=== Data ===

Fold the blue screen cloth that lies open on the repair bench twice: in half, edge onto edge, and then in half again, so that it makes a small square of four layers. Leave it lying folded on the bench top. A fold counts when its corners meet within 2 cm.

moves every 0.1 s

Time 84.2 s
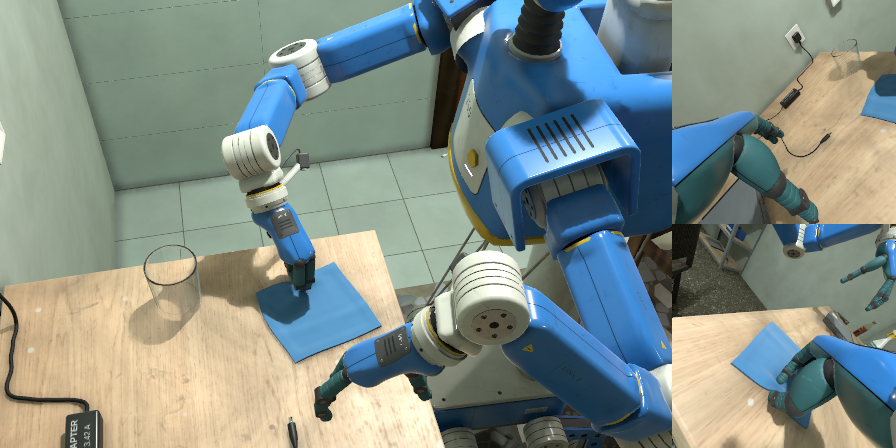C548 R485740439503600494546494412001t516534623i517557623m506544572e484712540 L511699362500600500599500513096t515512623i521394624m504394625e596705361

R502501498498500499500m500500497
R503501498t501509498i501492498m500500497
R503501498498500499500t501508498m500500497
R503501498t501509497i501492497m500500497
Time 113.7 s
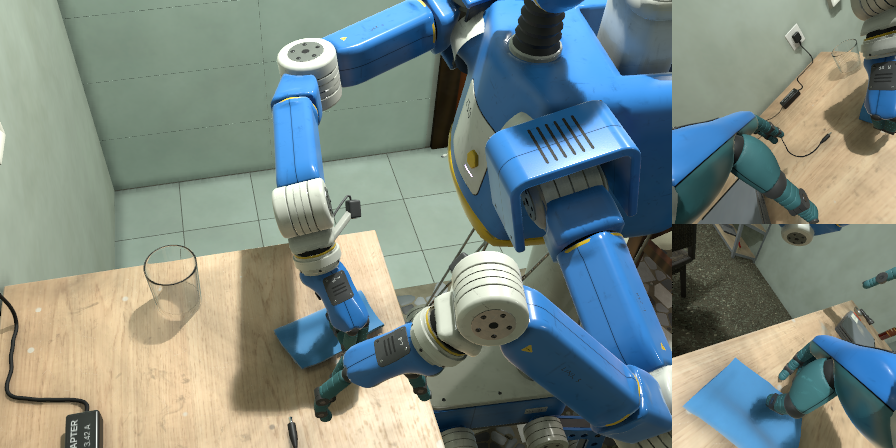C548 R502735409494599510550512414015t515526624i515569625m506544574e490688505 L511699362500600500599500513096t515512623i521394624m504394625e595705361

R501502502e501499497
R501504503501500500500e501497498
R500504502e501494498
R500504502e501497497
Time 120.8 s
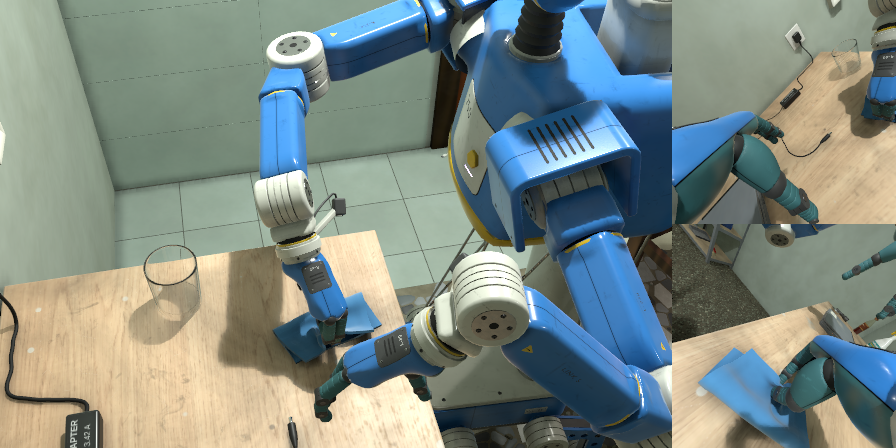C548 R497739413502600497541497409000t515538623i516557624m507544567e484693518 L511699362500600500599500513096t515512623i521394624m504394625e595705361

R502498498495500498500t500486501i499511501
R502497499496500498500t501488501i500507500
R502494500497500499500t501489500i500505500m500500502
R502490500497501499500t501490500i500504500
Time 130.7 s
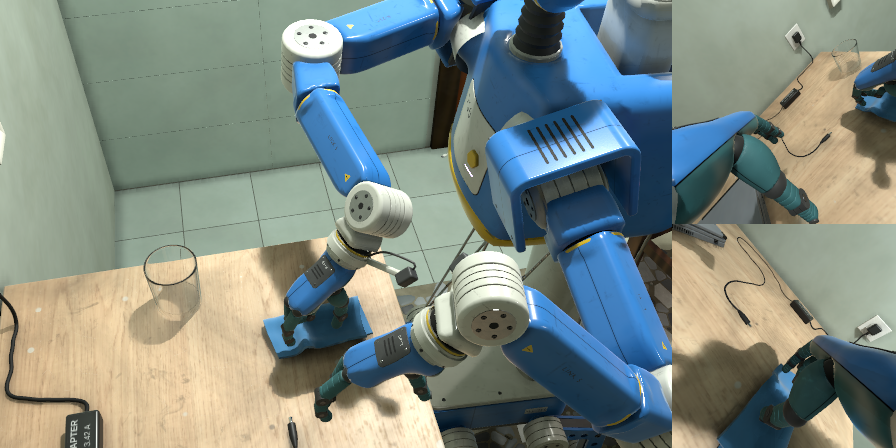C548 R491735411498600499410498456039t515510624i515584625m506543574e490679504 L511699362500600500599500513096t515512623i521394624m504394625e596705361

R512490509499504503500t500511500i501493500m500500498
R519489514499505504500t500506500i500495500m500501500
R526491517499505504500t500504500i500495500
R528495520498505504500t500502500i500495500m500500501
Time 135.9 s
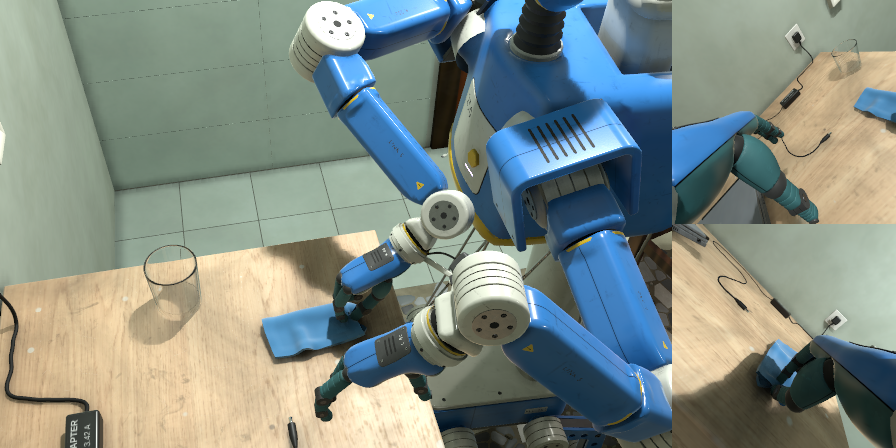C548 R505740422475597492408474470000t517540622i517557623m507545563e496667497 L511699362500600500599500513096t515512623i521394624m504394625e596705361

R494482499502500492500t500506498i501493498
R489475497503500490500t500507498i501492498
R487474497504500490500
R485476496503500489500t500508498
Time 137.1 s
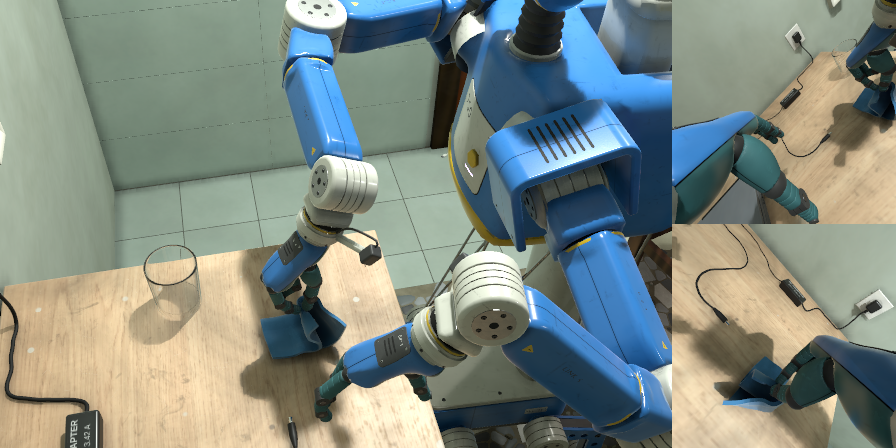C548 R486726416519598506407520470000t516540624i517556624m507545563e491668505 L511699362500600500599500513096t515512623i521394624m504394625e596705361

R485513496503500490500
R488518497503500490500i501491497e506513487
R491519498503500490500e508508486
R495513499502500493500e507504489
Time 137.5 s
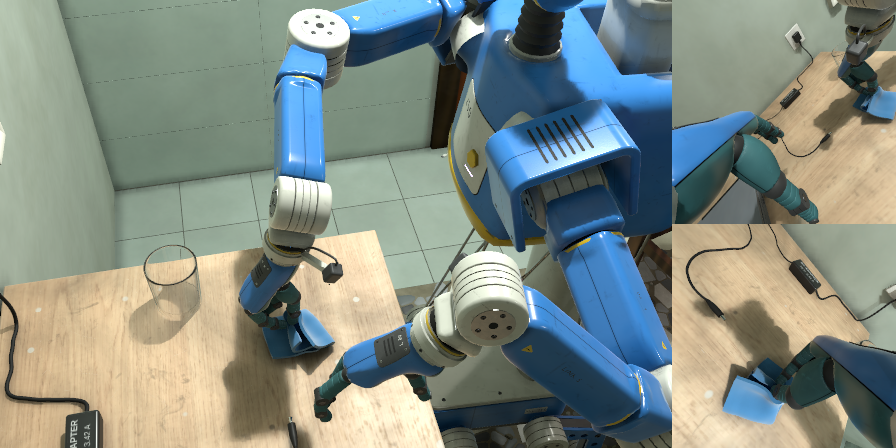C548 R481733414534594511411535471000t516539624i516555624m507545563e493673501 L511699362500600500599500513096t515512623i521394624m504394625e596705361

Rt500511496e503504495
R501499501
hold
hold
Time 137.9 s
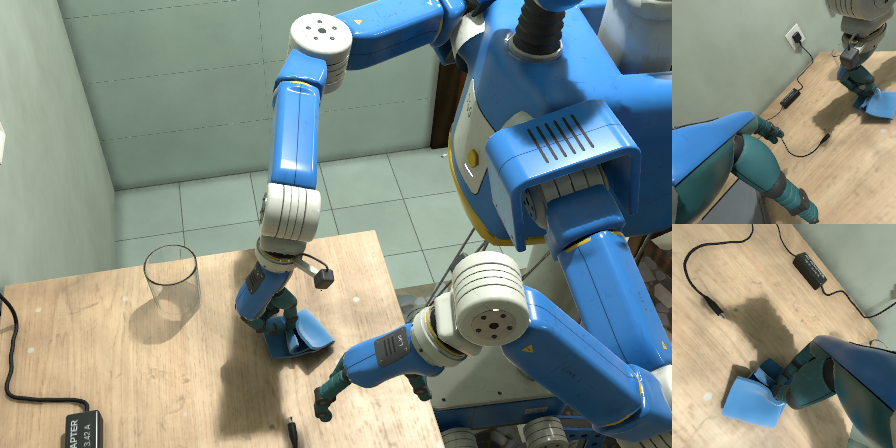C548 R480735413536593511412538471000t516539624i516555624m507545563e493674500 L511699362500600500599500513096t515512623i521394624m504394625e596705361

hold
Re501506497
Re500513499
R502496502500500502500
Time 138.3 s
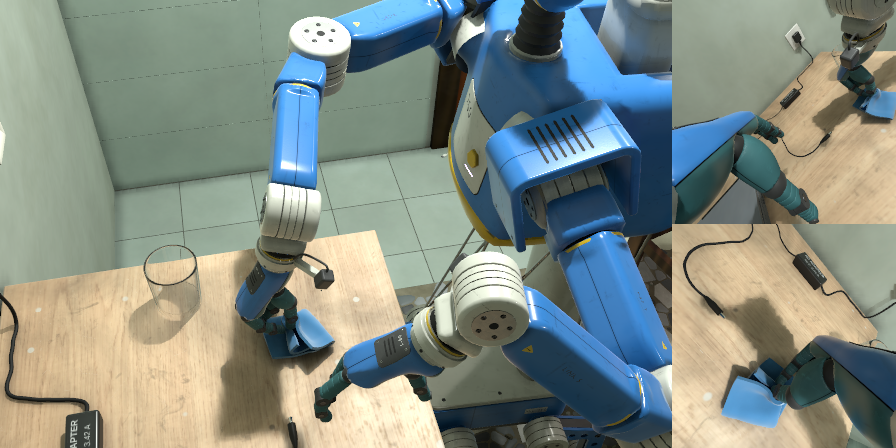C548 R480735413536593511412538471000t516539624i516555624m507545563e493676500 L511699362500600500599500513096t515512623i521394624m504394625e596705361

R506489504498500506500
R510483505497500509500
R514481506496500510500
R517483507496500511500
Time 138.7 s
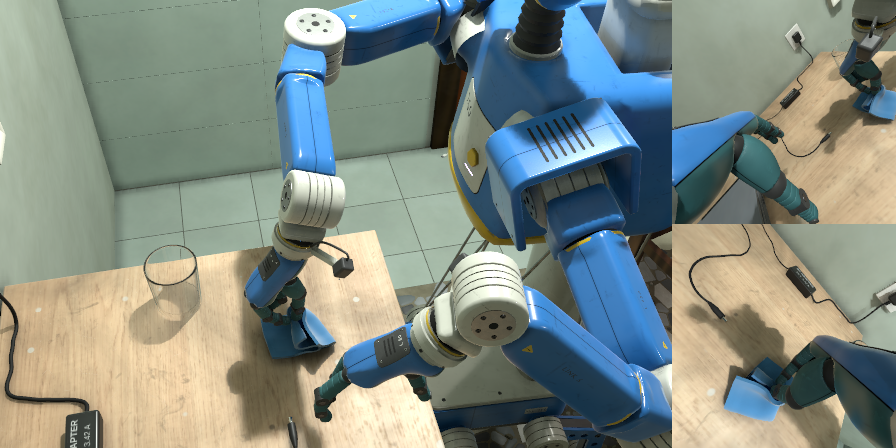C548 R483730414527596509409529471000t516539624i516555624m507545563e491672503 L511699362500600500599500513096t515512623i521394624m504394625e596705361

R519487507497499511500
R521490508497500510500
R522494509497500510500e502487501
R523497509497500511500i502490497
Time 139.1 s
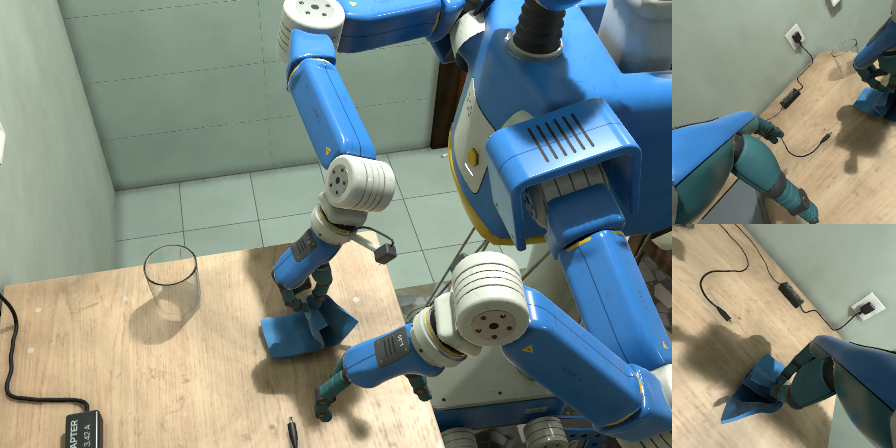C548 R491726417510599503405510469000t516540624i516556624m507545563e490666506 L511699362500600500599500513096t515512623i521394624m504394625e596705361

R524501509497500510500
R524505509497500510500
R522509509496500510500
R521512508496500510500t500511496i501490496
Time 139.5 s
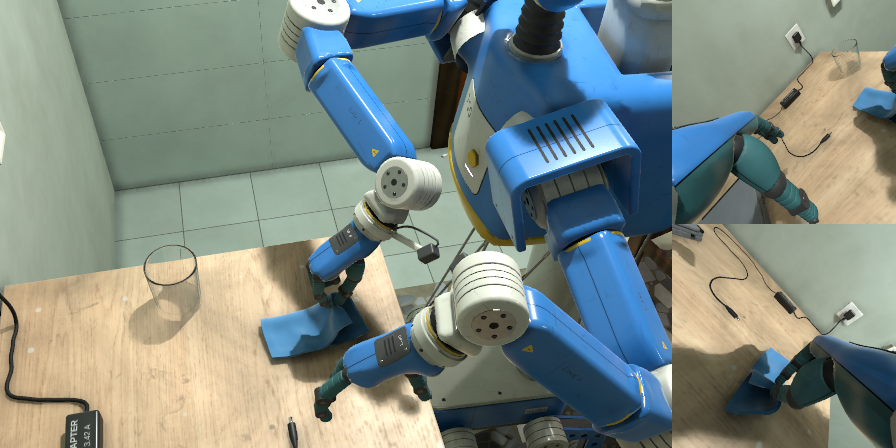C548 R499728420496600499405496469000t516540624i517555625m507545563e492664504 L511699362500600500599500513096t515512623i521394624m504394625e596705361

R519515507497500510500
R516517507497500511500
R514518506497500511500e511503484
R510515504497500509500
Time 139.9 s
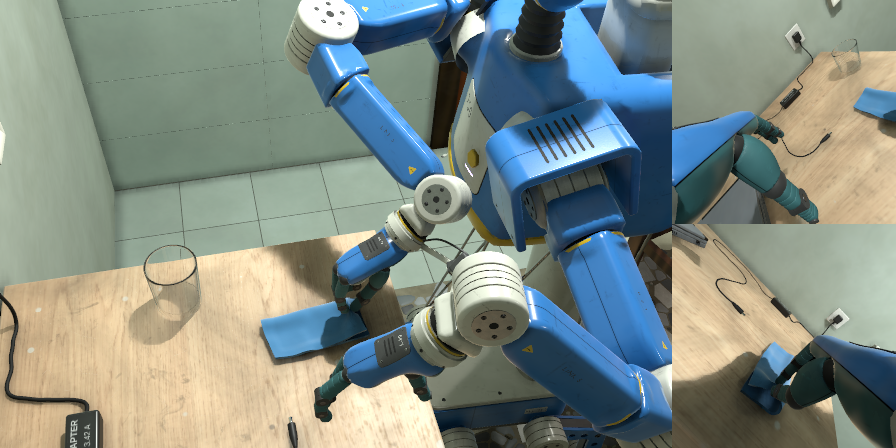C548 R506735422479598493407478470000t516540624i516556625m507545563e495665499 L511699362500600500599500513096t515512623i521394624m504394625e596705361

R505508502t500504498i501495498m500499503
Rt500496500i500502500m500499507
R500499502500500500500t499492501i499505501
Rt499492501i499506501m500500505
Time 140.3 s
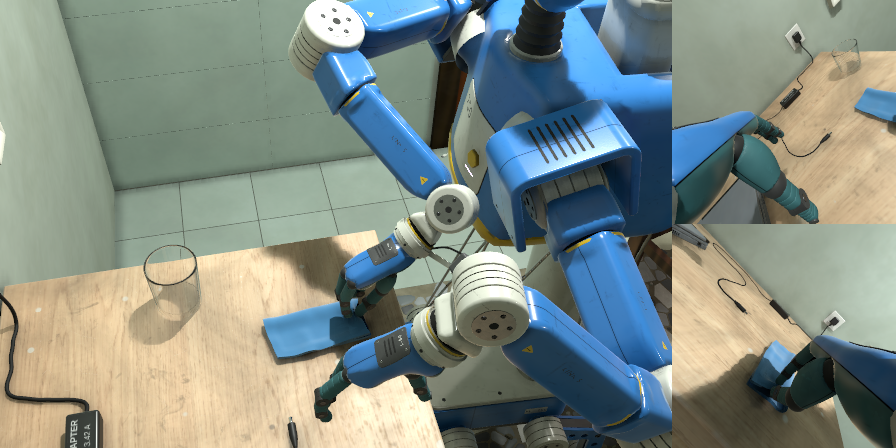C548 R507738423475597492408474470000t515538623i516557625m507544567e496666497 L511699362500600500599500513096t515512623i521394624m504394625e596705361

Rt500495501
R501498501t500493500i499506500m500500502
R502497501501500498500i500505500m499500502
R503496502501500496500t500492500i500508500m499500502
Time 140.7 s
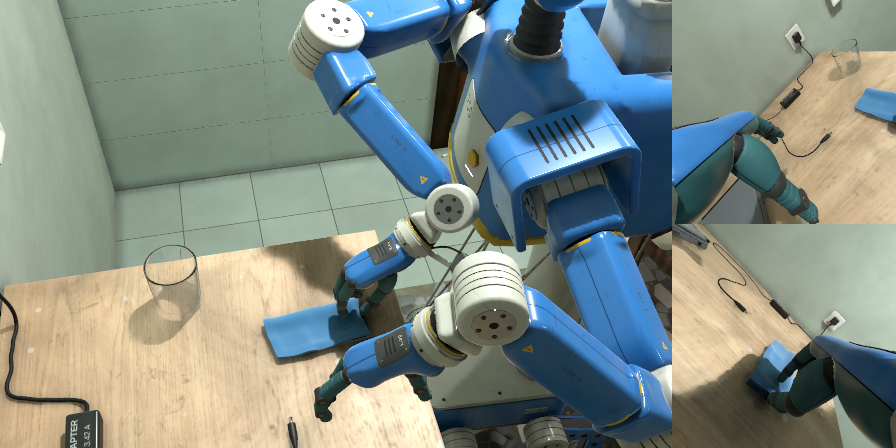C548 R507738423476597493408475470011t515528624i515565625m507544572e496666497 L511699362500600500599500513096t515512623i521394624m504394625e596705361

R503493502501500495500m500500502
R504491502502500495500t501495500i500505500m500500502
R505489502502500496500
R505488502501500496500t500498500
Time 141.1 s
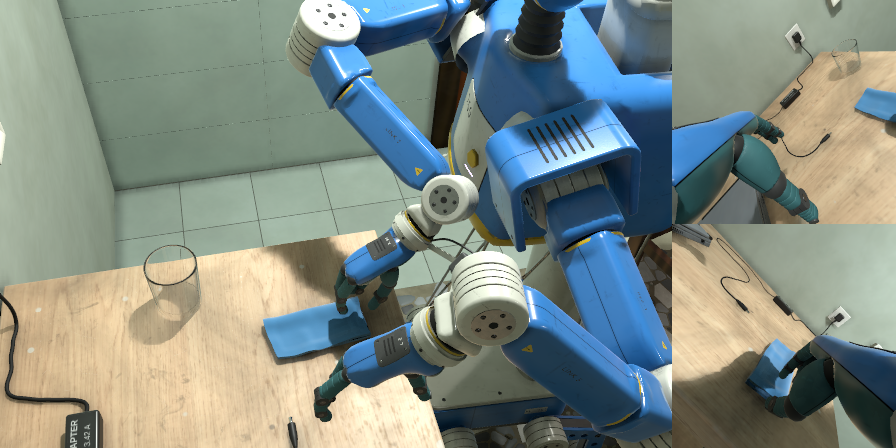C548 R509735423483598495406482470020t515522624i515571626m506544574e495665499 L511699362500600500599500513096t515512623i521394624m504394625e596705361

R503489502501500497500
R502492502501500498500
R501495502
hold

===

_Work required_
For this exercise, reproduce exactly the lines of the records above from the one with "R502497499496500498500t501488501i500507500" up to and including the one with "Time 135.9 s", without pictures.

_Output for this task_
R502497499496500498500t501488501i500507500
R502494500497500499500t501489500i500505500m500500502
R502490500497501499500t501490500i500504500
Time 130.7 s
C548 R491735411498600499410498456039t515510624i515584625m506543574e490679504 L511699362500600500599500513096t515512623i521394624m504394625e596705361

R512490509499504503500t500511500i501493500m500500498
R519489514499505504500t500506500i500495500m500501500
R526491517499505504500t500504500i500495500
R528495520498505504500t500502500i500495500m500500501
Time 135.9 s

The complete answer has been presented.